Nach den nothwendigen Mittheilungen trat eine Stille ein, welche so tief wurde, daß man im Arbeitszimmer nebenan selbst eine Fliege hätte summen hören können. Es schlug halb und drei Viertel. Kurz vor zwei Uhr ließ sich ein Geräusch vernehmen. Max erhob sich, um zu lauschen.

»Grunert,« berichtete er leise. »Er sitzt mit einer verschlossenen Blendlaterne in der Nähe des Schreibtisches.«

»Haben Sie Feuerzeug bei sich?«

»Ja.«

»Dort auf dem Tische steht eine Kerze. Sobald der Herzog eingetreten ist, brennen Sie dieselbe an, um zu leuchten. Nach unserem Eintritte decken Sie den Ausgang und überlassen das Übrige mir!«

Es vergingen noch einige Minuten der Spannung. Dann knisterte es drüben, und Max erhob sich, um zum zweiten Male zu lauschen.

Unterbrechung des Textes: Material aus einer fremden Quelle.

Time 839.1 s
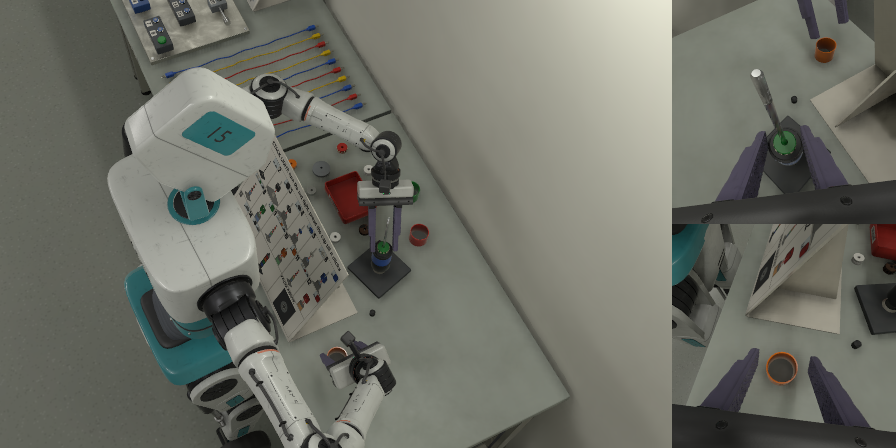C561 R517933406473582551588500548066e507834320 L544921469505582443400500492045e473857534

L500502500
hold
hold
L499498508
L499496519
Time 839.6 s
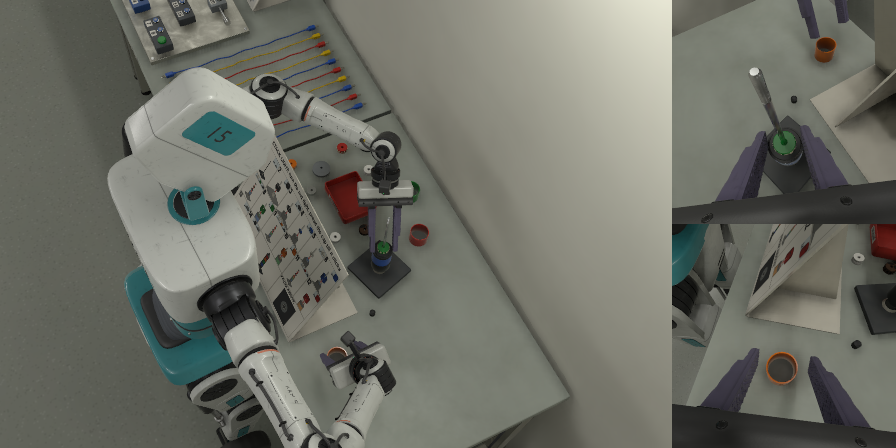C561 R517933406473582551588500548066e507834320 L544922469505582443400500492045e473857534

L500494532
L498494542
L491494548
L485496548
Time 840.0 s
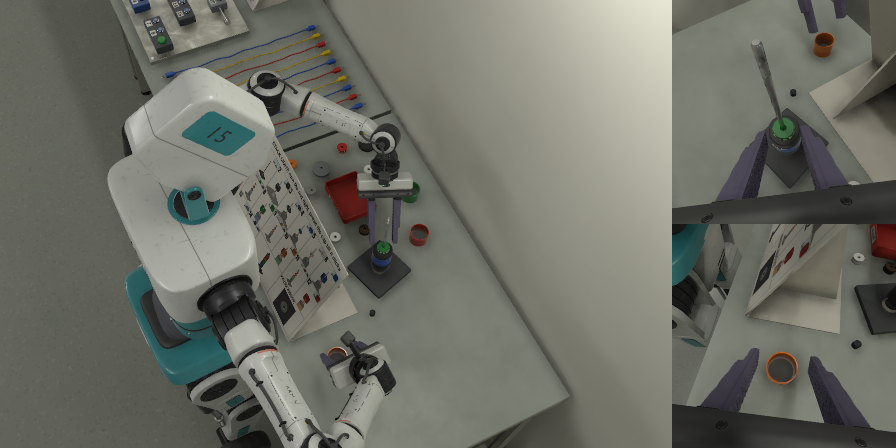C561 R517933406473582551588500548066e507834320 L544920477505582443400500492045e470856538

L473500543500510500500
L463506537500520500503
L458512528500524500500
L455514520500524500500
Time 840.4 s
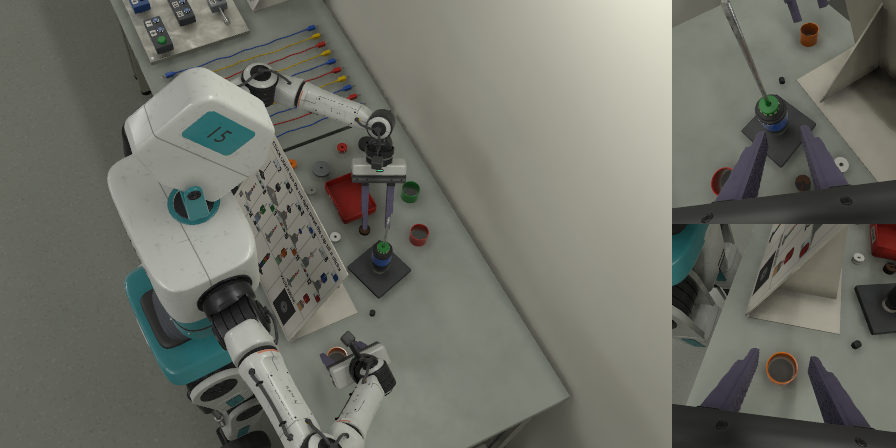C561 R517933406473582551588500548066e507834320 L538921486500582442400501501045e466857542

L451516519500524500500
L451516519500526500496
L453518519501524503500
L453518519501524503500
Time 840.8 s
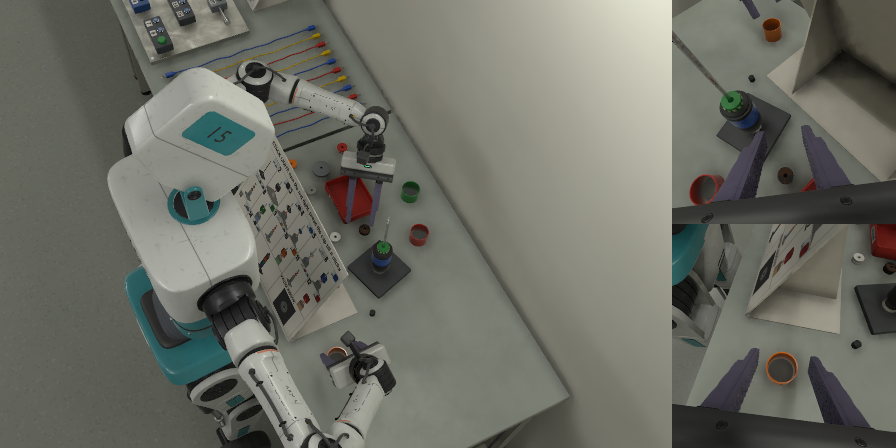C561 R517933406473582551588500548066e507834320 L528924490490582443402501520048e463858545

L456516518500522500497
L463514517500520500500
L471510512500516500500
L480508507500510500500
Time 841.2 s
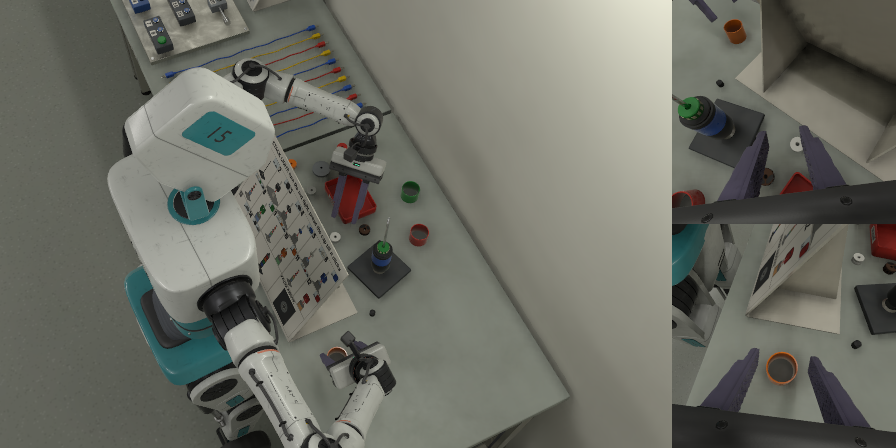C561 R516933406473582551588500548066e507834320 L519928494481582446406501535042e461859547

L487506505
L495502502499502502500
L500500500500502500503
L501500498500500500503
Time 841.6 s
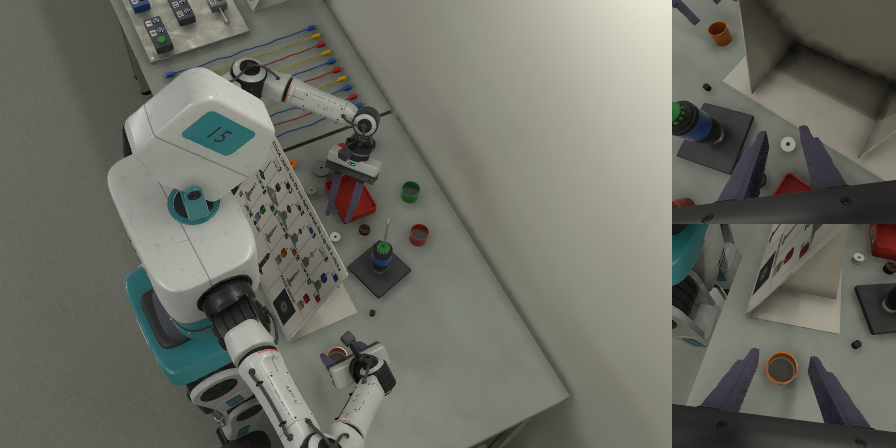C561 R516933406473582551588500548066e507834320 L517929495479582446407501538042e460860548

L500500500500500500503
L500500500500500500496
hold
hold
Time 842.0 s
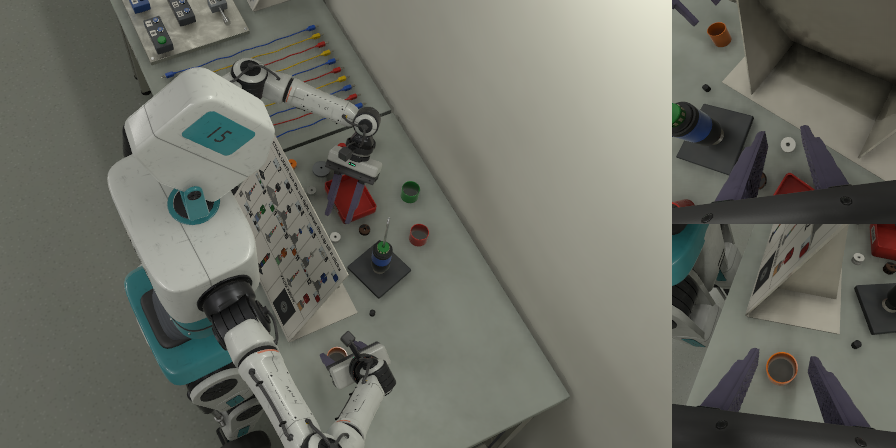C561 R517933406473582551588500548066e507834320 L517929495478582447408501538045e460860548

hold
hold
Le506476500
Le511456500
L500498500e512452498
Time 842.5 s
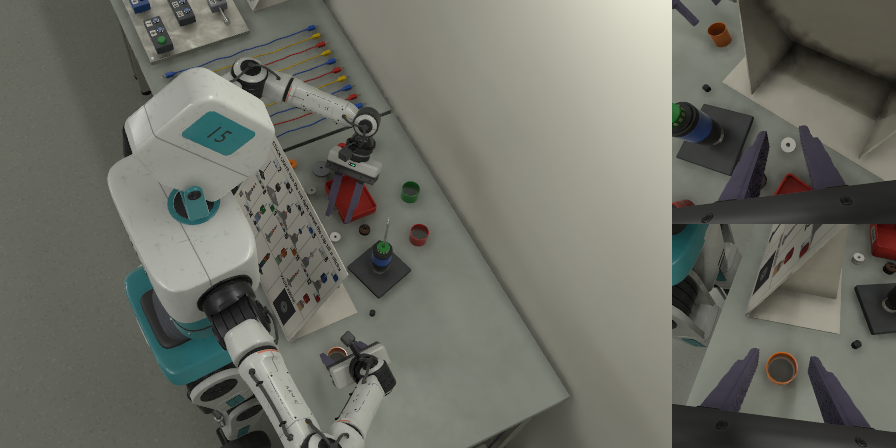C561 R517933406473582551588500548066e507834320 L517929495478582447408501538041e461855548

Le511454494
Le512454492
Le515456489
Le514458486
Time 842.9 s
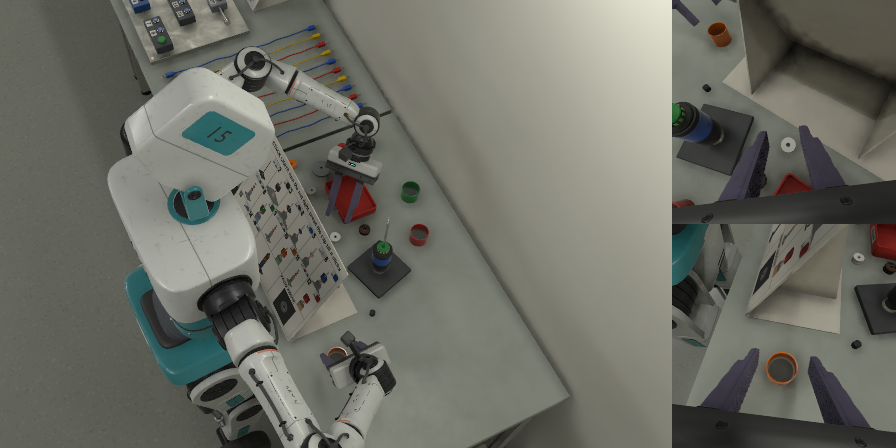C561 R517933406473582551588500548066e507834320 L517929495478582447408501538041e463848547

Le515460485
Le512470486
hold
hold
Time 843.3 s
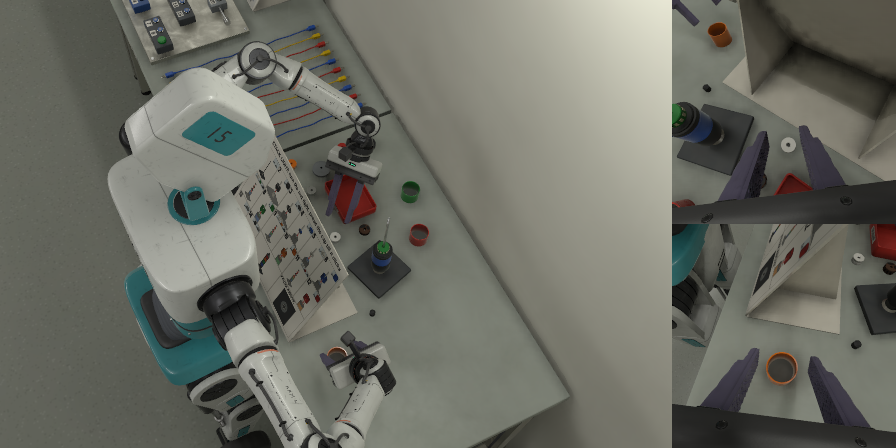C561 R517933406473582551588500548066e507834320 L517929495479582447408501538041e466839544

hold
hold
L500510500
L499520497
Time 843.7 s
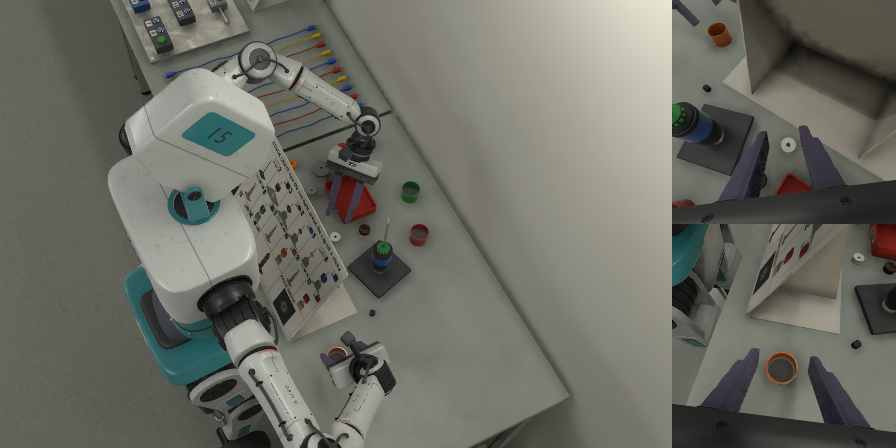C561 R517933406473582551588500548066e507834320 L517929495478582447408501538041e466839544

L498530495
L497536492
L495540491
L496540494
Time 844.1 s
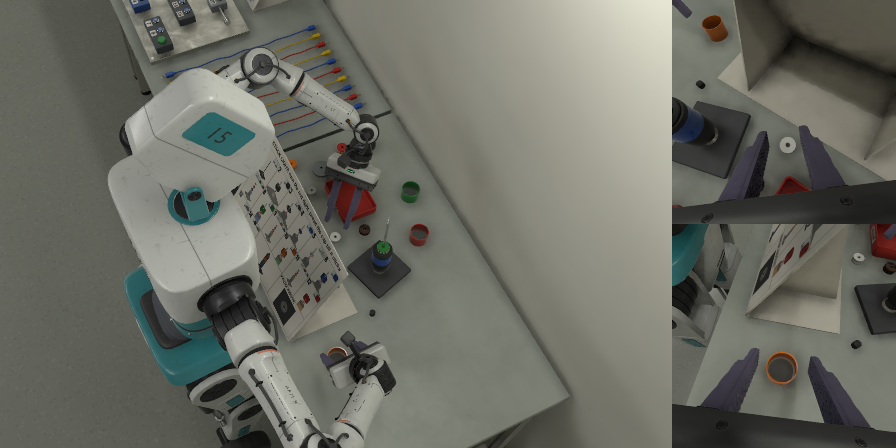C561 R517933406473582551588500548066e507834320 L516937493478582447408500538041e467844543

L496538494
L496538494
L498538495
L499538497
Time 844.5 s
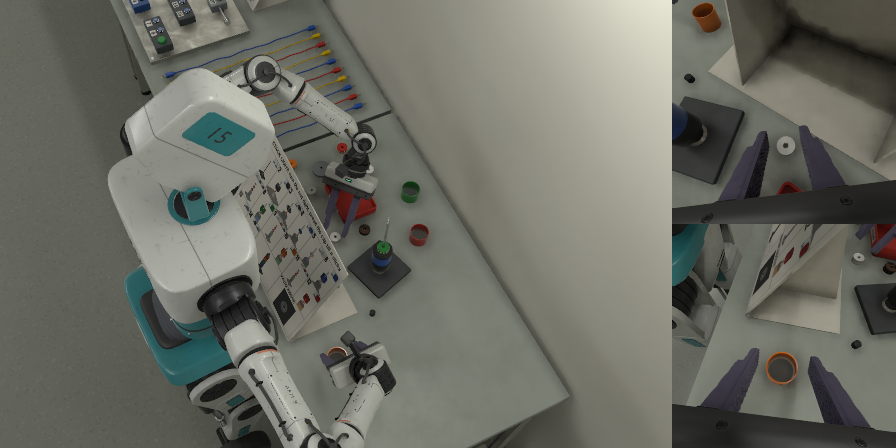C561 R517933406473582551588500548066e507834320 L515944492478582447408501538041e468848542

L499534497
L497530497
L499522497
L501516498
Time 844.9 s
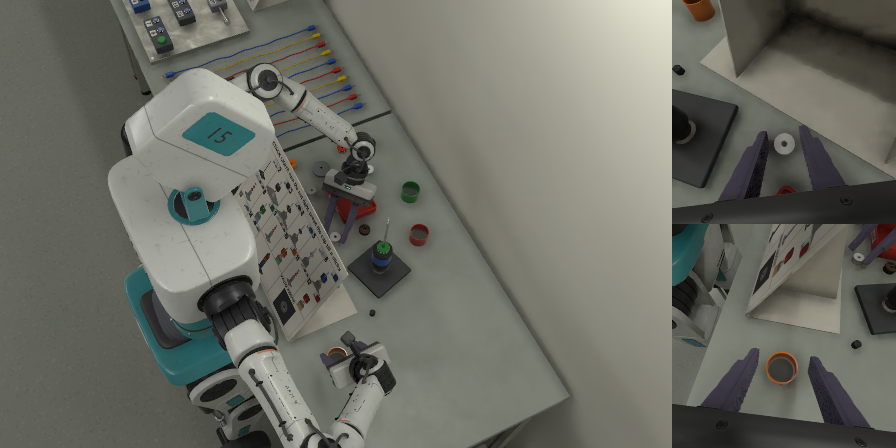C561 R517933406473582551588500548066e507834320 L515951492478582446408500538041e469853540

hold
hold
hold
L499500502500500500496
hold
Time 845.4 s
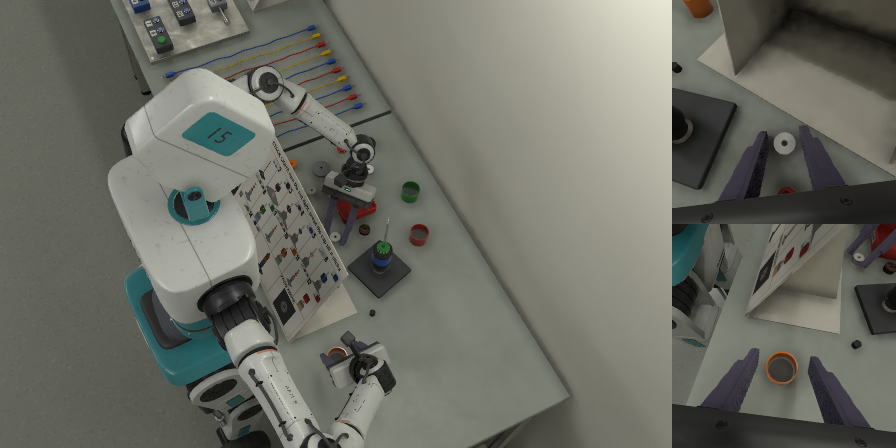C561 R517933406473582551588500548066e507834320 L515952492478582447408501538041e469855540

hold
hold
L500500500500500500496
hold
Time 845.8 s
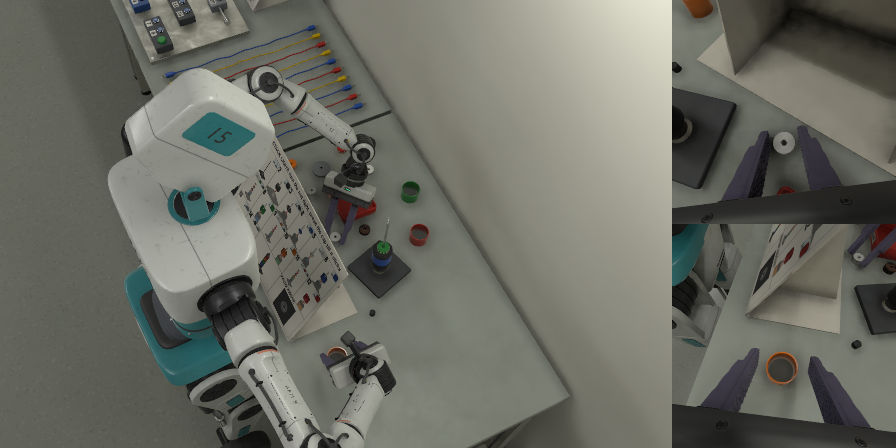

»Der Herzog!« flüsterte er.

Um jedes Geräusch zu vermeiden, entzündete er das Streichholz mit dem Nagel seines Fingers, setzte die Wachskerze, welche er in die Linke nahm, in Brand und griff dann zum Revolver.

»Vorwärts!«

Der König trat voran zur Portière und blickte hindurch.